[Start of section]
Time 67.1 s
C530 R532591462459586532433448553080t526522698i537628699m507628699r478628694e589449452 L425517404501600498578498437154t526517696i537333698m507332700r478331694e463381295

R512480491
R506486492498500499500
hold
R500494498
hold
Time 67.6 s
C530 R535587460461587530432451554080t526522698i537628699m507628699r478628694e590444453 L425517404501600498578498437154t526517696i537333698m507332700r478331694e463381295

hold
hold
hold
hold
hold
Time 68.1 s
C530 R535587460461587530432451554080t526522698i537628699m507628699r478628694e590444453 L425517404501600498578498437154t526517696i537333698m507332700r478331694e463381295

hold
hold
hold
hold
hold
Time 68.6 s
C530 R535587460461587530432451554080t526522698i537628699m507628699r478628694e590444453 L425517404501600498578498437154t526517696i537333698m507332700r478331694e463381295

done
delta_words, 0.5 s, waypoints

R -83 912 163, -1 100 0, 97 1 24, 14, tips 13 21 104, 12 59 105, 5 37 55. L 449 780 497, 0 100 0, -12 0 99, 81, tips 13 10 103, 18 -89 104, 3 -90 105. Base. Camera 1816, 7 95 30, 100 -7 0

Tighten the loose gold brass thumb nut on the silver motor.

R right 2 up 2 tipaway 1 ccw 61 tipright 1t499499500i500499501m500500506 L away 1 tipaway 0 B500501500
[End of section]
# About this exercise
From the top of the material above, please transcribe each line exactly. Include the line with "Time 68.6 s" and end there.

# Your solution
Time 67.1 s
C530 R532591462459586532433448553080t526522698i537628699m507628699r478628694e589449452 L425517404501600498578498437154t526517696i537333698m507332700r478331694e463381295

R512480491
R506486492498500499500
hold
R500494498
hold
Time 67.6 s
C530 R535587460461587530432451554080t526522698i537628699m507628699r478628694e590444453 L425517404501600498578498437154t526517696i537333698m507332700r478331694e463381295

hold
hold
hold
hold
hold
Time 68.1 s
C530 R535587460461587530432451554080t526522698i537628699m507628699r478628694e590444453 L425517404501600498578498437154t526517696i537333698m507332700r478331694e463381295

hold
hold
hold
hold
hold
Time 68.6 s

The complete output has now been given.